Last year, more than 38 million used vehicles were sold by franchised and independent sales. That is nearly a 3-1 ratio of new to used. Of these vehicles, the certified pre-owned saw an all-time record high last year of 1.7 million units, a jump of more than 6 percent. Although these numbers did see an increase, a downside has been set to the balance.
In the past couple of years the life of vehicles has increased, as well as their ownership time. The trend is that while vehicles are living longer on the road, so are the terms people are financing. In order to keep payments low, the average finance term is drawn out over 60 months. This creates a longer shelf life and a lower selection of higher quality pre-owned vehicles.
Last year, the "sweet spot," or used vehicles of 3-4 years of age, dropped in availability by 19 percent. What's even more dramatic is that because of the higher demand and lower selection, the prices soared more than 25 percent - an increase on average of $4,000 per vehicle that is three years old.
Financing is tougher and payments are higher, resulting in longer possession of these vehicles - especially if buyers can't get what they want at an appropriate price.
Unless, you create a new way; a better way.
The "Big Three" are aggressively attacking leasing after seeing the gains that imports have received because of it, and rate subventions from the captive finance sources on new vehicle purchases allows for lower monthly payments - 83 percent of all car purchases are financed. Due to shortages of off-lease and fleet vehicles at auctions, prices are high and in effect, raise the monthly payment for the potential consumer.
Mudd Advertising has joined forces with Allied Solutions out of Carmel, Indiana, and Auto Financial Group (AFG) out of Houston to package a Residual Based Finance (RBF) tool as a go-to-market, consumer-driven and turn-key marketing campaign.
The premise of iAutopayment RBF is to introduce and explain to the consumer the advantages of a 24 or 36-month balloon finance alternative to the conventional retail installment contract. The program focuses on the two most important buying needs of today's consumer:
Low monthly payment (payments calculated with RBF can be lower than conventional payments by up to 40%) and trade cycle management (allowing the consumer to trade out of vehicle much faster).

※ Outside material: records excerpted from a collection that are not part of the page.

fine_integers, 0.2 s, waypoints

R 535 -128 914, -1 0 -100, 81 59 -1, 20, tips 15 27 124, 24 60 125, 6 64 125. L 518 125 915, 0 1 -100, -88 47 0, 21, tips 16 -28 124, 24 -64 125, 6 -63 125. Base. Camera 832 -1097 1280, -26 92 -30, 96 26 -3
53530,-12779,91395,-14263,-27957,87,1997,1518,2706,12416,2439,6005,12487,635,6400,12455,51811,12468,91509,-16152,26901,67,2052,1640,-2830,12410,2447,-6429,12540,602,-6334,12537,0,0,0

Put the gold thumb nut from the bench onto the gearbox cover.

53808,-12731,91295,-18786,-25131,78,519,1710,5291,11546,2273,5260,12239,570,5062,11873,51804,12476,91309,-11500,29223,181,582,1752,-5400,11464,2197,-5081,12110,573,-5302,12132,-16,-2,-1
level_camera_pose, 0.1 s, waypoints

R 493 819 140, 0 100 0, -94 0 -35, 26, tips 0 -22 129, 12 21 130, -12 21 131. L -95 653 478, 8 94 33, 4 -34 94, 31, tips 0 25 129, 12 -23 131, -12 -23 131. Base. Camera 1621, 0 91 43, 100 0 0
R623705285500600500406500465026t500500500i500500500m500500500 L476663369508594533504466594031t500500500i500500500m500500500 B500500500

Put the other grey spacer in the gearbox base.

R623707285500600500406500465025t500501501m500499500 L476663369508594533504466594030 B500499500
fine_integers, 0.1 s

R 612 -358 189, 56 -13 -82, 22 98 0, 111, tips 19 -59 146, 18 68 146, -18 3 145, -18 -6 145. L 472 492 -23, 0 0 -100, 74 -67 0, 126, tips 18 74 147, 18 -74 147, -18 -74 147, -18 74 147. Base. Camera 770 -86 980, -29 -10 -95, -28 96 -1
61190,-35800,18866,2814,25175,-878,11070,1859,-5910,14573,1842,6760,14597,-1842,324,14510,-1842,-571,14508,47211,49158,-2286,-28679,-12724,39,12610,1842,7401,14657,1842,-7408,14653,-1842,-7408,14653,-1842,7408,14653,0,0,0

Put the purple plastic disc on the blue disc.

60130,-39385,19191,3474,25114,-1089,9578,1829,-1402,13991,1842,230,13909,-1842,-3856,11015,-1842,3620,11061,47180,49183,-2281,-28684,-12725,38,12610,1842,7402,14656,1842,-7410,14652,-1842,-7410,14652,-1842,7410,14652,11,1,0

Statistics show that the average consumer is looking to trade in their current vehicle after 26 months into a 60-month contract. This scenario creates an in-equity position for the consumer and a lost customer for the dealer. They do not return to the originating dealer for a couple of basic reasons:
1) They know they owe more for the car than it's worth.
2) They do not want to return to the same store due to embarrassment or they blame original dealer for their current predicament.